Please see the following pprof session. In the treesort.add, line 42, there's an int comparison. I think it accounts for 64% of all cpu time. In disasm the operation is "MOVQ 0x30(SP), DX". Why is it so slow?
File: treesort_bench.test.exe
Type: cpu
Time: Sep 7, 2018 at 3:15pm (EDT)
Duration: 2.60s, Total samples = 2.43s (93.44%)

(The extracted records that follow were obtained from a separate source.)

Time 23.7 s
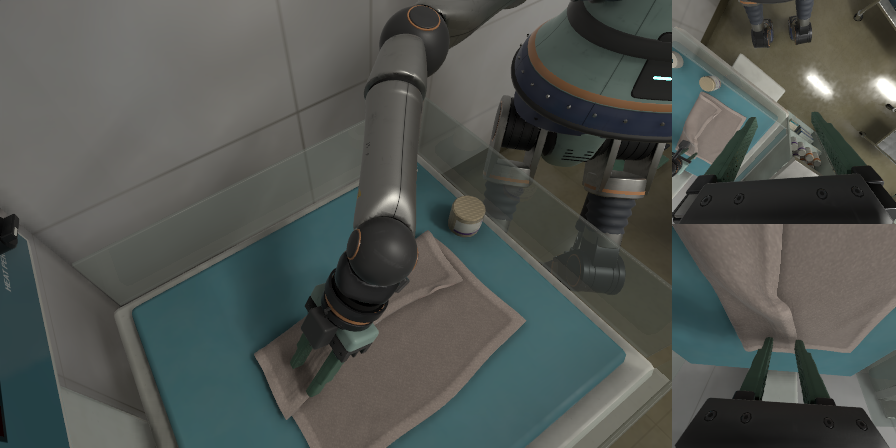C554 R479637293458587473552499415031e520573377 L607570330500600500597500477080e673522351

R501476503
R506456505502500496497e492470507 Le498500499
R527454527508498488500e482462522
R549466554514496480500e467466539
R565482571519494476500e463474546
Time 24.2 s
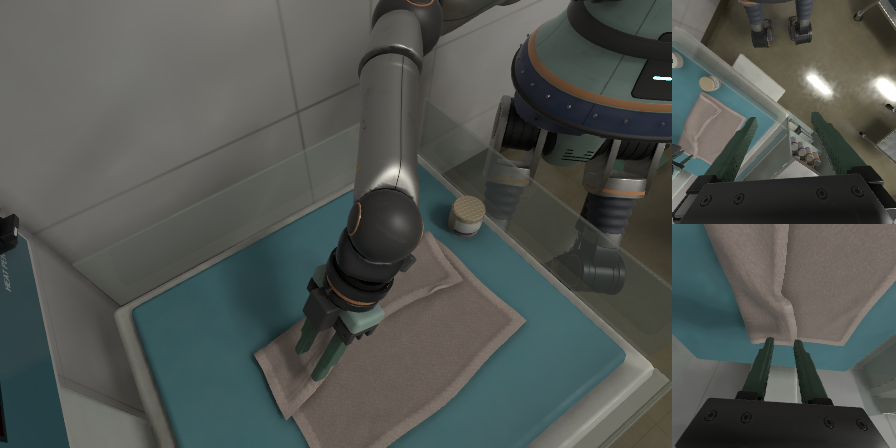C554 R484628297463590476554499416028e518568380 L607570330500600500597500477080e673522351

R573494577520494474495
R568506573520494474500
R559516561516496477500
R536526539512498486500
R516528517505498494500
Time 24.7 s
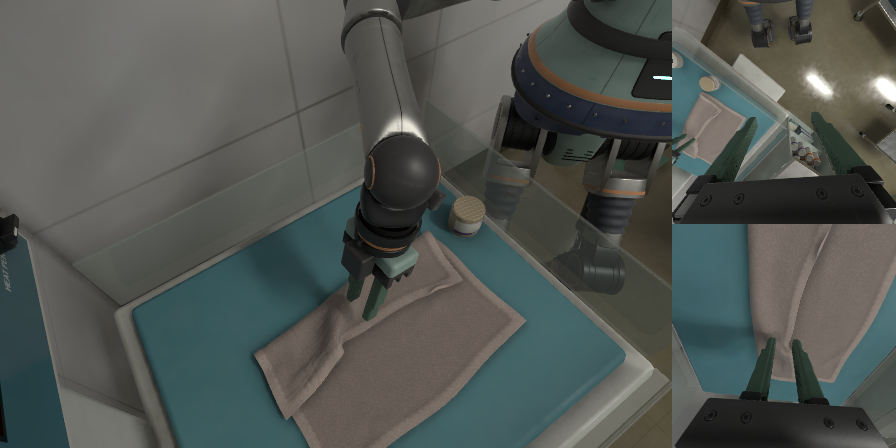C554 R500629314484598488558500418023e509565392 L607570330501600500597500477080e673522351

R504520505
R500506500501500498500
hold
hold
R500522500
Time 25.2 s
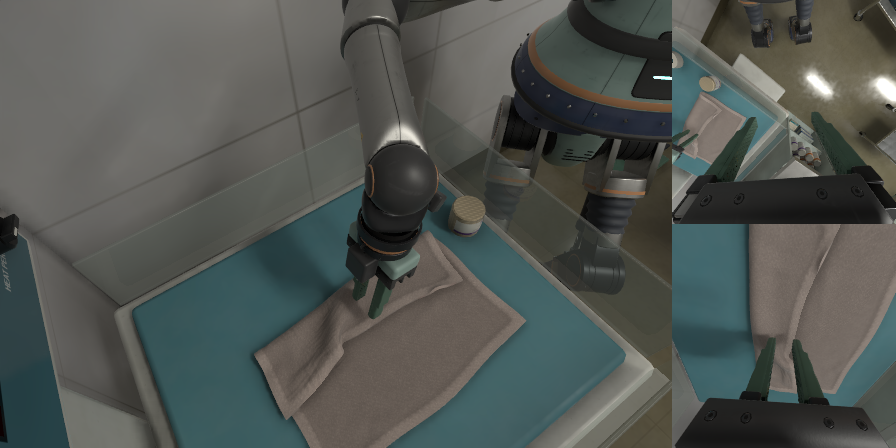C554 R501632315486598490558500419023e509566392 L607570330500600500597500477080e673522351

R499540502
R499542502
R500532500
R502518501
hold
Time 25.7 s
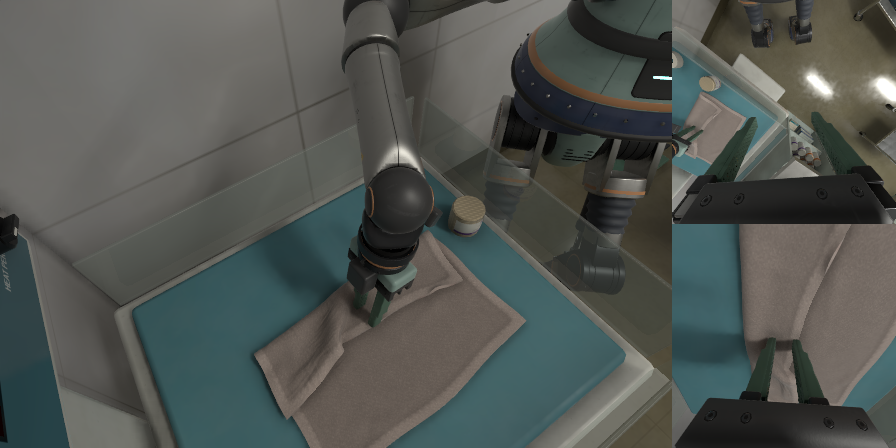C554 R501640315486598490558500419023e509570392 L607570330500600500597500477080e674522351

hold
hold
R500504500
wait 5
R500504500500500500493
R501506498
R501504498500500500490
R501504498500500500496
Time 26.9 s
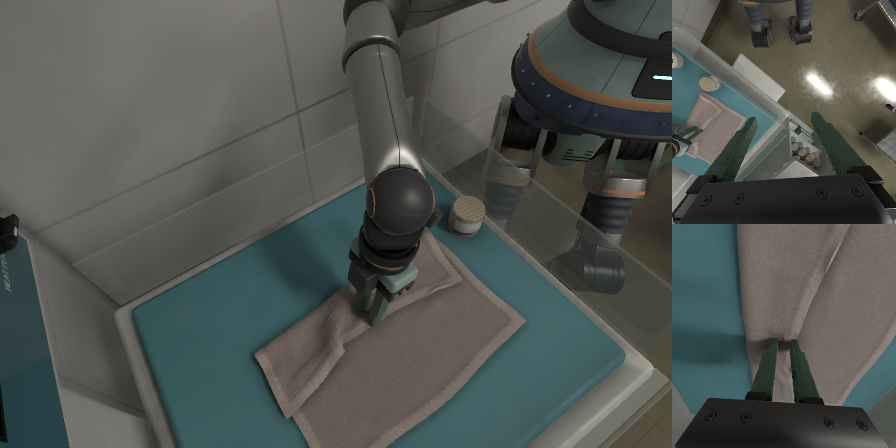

Entering interactive mode (type "help" for commands, "o" for options)
(pprof) top 10
Showing nodes accounting for 2.41s, 99.18% of 2.43s total
Dropped 2 nodes (cum <= 0.01s)
flat flat% sum% cum cum%
2.40s 98.77% 98.77% 2.42s 99.59% gopl.io/ch4/treesort.add
0.01s 0.41% 99.18% 0.02s 0.82% runtime.mallocgc
0 0% 99.18% 0.26s 10.70% gopl.io/ch4/treesort.Sort
0 0% 99.18% 0.25s 10.29% gopl.io/ch4/treesort_bench.BenchmarkSort
0 0% 99.18% 0.26s 10.70% gopl.io/ch4/treesort_bench.run
0 0% 99.18% 0.02s 0.82% runtime.newobject
0 0% 99.18% 0.22s 9.05% testing.(*B).launch
0 0% 99.18% 0.02s 0.82% testing.(*B).run1.func1
0 0% 99.18% 0.25s 10.29% testing.(*B).runN
(pprof) list add
Total: 2.43s
ROUTINE ======================== gopl.io/ch4/treesort.add in go\src\gopl.io\ch4\treesort\sort.go
2.40s 4.45s (flat, cum) 183.13% of Total
. . 30: values = appendValues(values, t.right)
. . 31: }
. . 32: return values
. . 33:}
. . 34:
90ms 90ms 35:func add(t *tree, value int) *tree {
. . 36: if t == nil {
. . 37: // Equivalent to return &tree{value: value}.
. 20ms 38: t = new(tree)
. . 39: t.value = value
. . 40: return t
. . 41: }
1.55s 1.55s 42: flag := value < t.value
. . 43: if flag {
. 240ms 44: t.left = add(t.left, value)
. . 45: } else {
630ms 2.42s 46: t.right = add(t.right, value)
. . 47: }
130ms 130ms 48: return t
. . 49:}
. . 50:
. . 51://!-
(pprof) disasm add
Total: 2.43s
ROUTINE ======================== gopl.io/ch4/treesort.add
2.40s 5.08s (flat, cum) 209.05% of Total
50ms 50ms 4fcb66: MOVQ 0(AX), CX ;gopl.io/ch4/treesort.add sort.go:42
1.48s 1.48s 4fcb69: MOVQ 0x30(SP), DX
20ms 20ms 4fcb6e: CMPQ CX, DX
. . 4fcb71: JGE 0x4fcbbb ;sort.go:43
Why is “MOVQ 0x30(SP), DX” slow?
You have provided insufficient evidence to show that the instruction is slow.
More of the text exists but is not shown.